Shouxun Ji - Prof. Shouxun Ji is currently a Professor at Brunel University London. He has been focusing on the development of lightweight materials and structures for the automotive industry, aerospace, powered tools, and other sectors. The main activities include purpose-developed aluminium alloys and magnesium alloys with improved ductility, strength (at ambience and elevated temperatures), modulus and thermal conductivity, and the hybrid structures using different materials and different joining techniques. He is also working on new materials and structures for special applications, such as materials for explosive cords and high strength casting materials for aircraft. His works have helped industrial partners to deliver several products in massive manufacturing. Recently, he worked with world leading company to develop magnesium alloys for small engine applications, which requires improved strength and thermal conductivity at room temperature and at elevated temperatures. Prof. Ji have plenty experiences in high pressure die casting including die structure design, gating system design and optimisation, casting process and casting materials. He also worked extensively on other shaped-casting processes such as sand casting, gravity casting, low pressure die casting, semi-solid metal processing of rheo-die casting, rheo-extrusion, and rheo-twin roll casting. His previous works also included cast irons (spheroidal graphite cast iron and austempered ductile iron) and copper alloys. Prof. Ji has published more than 130 papers in the peer-reviewed scientific Journals and more than 20 international patents. He is the member of three ISO technical committee and one BSI technical committee and the editorial member of three scientific journals.  CITATIONS & h-INDEX https://scholar.google.com/citations?hl=en&user=2FqHYcIAAAAJ https://www.scopus.com/authid/detail.uri?authorId=14321442000 ORCID ID: http://orcid.org/0000-0002-8103-8638 RESEARCH AWARDS The 2023 award of excellence in the commercial cast product category from International Magnesium Association (IMA) for high temperature magnesium alloy small engine cylinder. Award for ‘Person of the Year 2022’ from International Magnesium Science and Technology Society for the achievement in magnesium research and development.  National innovation award in 2017 from CMF UK for advancing casting materials and development of aluminium alloys.

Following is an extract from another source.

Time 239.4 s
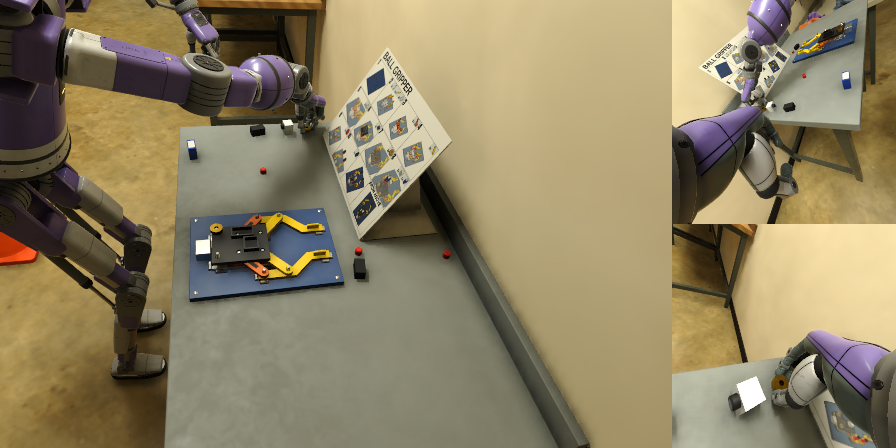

Yan Huang - Dr Huang leads metallic biomaterials research at Brunel, working on both traditional permanent titanium implants and novel biodegradable magnesium medical devices for orthopaedic cardiovascular applications. He recently won three research grants in biomaterials research from the Royal society, EPSRC and European Commission (EC). Dr Huang is a founding member and co-investigator of the EPSRC Future Liquid Metal Engineering (LiME) HUB where he leads the activities on process development and light alloy processing involving both solidification and plastic deformation. He has extensive experience in process innovation for combined solidification and thermomechanical processing (semisolid forming, twin roll casting, and integrated cast-forming), solid state joining, severe plastic deformation for light alloys and light metal matrix composites. He has long term interests in the characterization of microstructure and texture evolution during thermomechanical processing and fundamental issues of strengthening, plastic deformation and grain boundary migration. Teaching: 1)ME3608 Propulsion Systems, Aircraft Structures and Materials, Airworthiness and Stability and Control; 2) ME5537/ME5307 Advanced racing vehicle dynamics IC engines, materials and manufacturing; 3) MACE research method workshops for post graduate students; 4) BCAST training courses.